It is about the time for the another corollary of the Godwin’s law:
As an online discussion about validation grows longer, the probability of mentioning unencoded ampersands approaches one.
No kidding! The reason is that such ampersands are easily the most common validation error. I heard “Thats does that damn validator wants from me?” more than once. Some know the answer already, but don’t really care. Either it seems so innocent and unimportant that is not worth wasting the time, or code production is so out of control that trying to fix it may bring entire company down.
So who cares about ampersands? Only two? Roger says that unencoded ampersands can be a problem. Inspired by him I wrote a little demo to show how it works.
Nothing too complex — I simply try to pass 14 parameters to my PHP script which displays their values. First link has names of the parameters separated by unencoded ampersands, the second link has properly encoded href attribute. Try clicking them. What do we see? Instead of 14 values we have got only two (more in case you are using Opera — it’s browsers dependent), and they look weird…

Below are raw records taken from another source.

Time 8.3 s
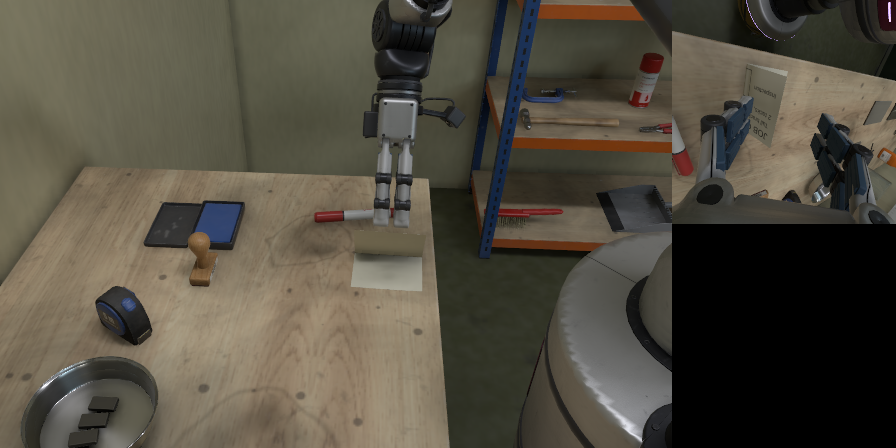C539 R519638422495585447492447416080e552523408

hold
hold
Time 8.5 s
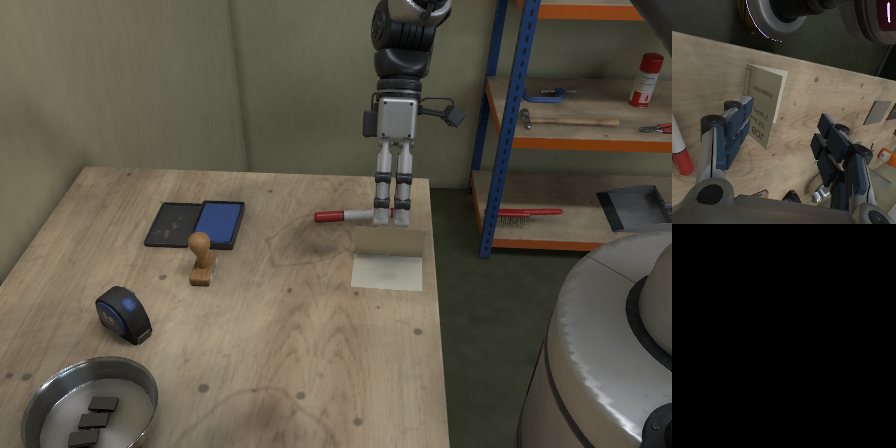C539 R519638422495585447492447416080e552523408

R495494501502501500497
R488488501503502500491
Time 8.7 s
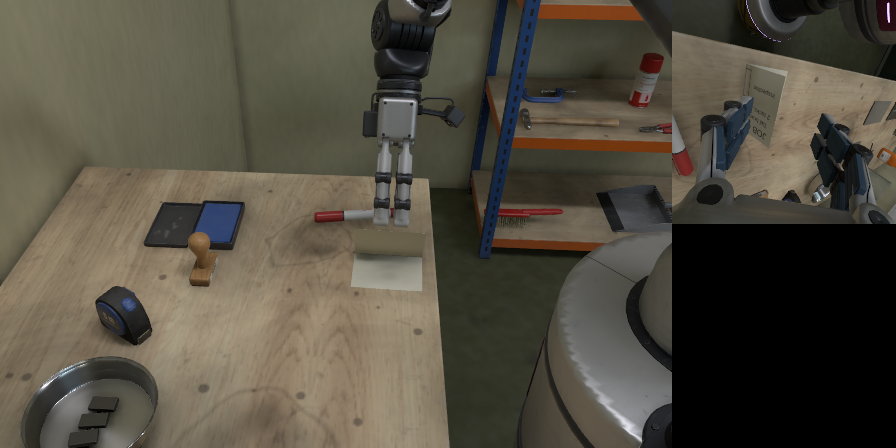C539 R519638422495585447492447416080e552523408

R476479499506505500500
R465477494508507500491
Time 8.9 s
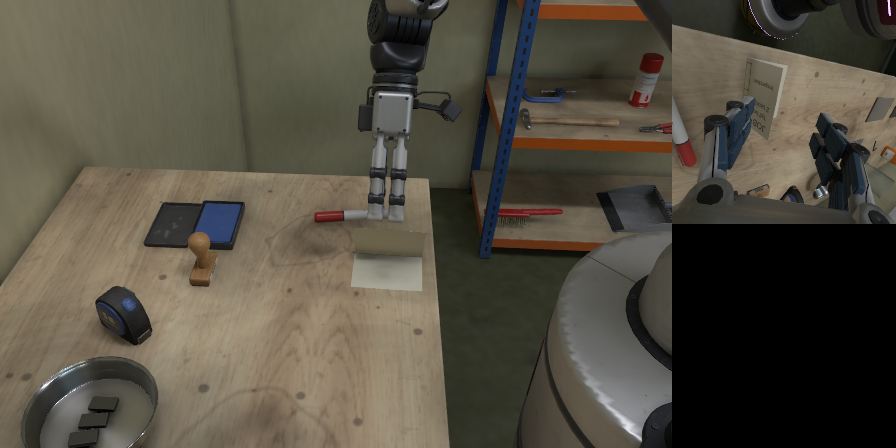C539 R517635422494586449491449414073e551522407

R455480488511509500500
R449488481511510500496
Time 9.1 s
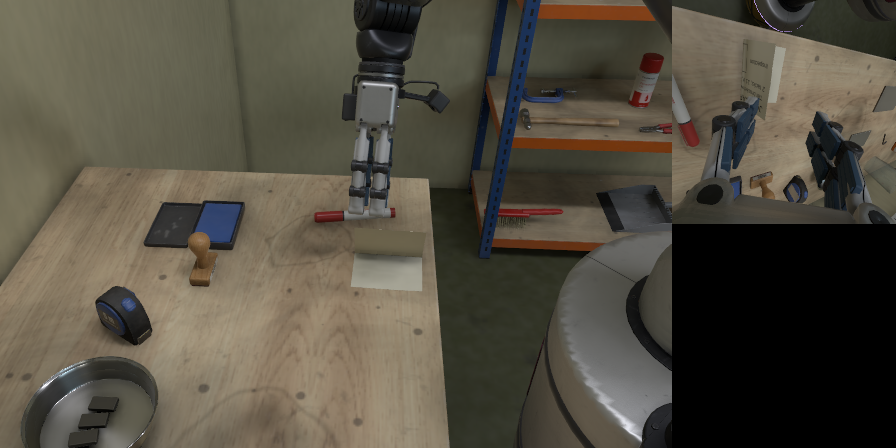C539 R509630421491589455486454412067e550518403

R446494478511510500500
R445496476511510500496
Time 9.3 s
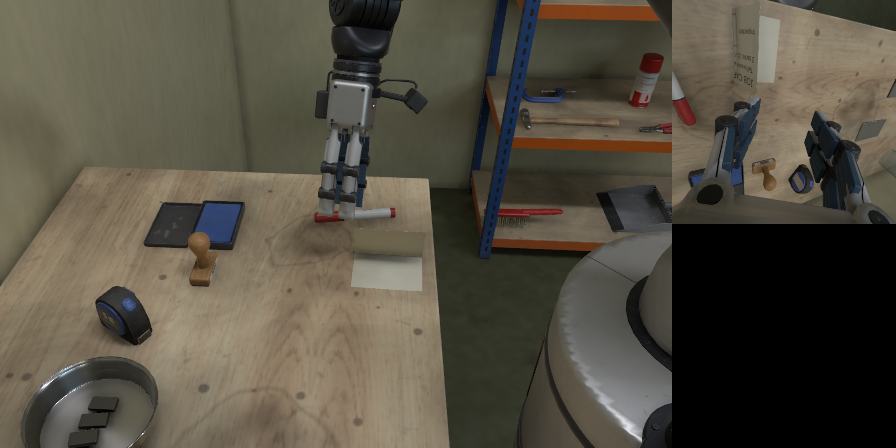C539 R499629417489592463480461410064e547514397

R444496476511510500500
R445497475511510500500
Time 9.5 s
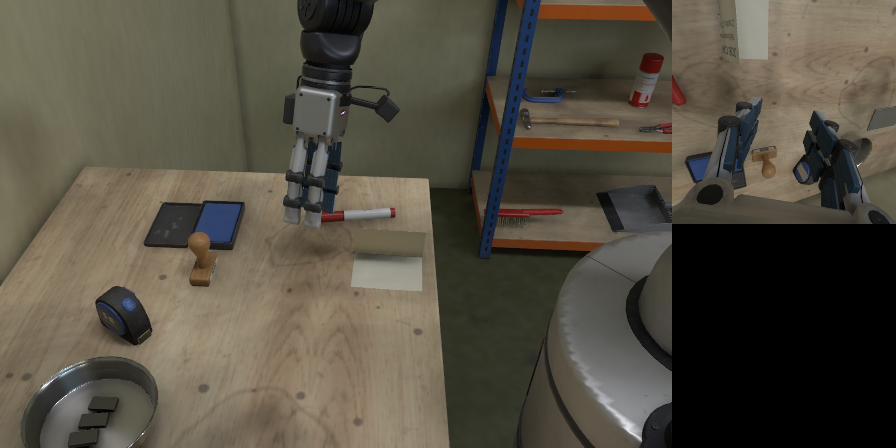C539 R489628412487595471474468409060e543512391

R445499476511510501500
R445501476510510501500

Now, can this behaviour break your application? I’ll leave that for you to decide.
One more point to add — valid pages can also behave like this. This is because validator barks not on ampersands in an URL — if ampersand is followed by known entity name validator will be happy. It is an unrecognized entity what produces validation error.
You can check this here. All I did — I just removed parameter dummy from the href. All remaining parameters (except for id which is not precede by ampersand) have their corresponding entities so validator will remain silent. However results produced by the script should make programmer to cry out loudly.
So what can we do? There are some options:
- Do nothing.
- Encode them.
- Avoid ampersands in our
href’s — especially if we pass parameters for the script to extract some content.
Here is more on that. - Avoid ampersands by using different separator. We may use semicolon (;) for that purpose as encouraged by W3C.
If you are using PHP take a look at arg_separator.input and arg_separator.output settings in your php.ini file.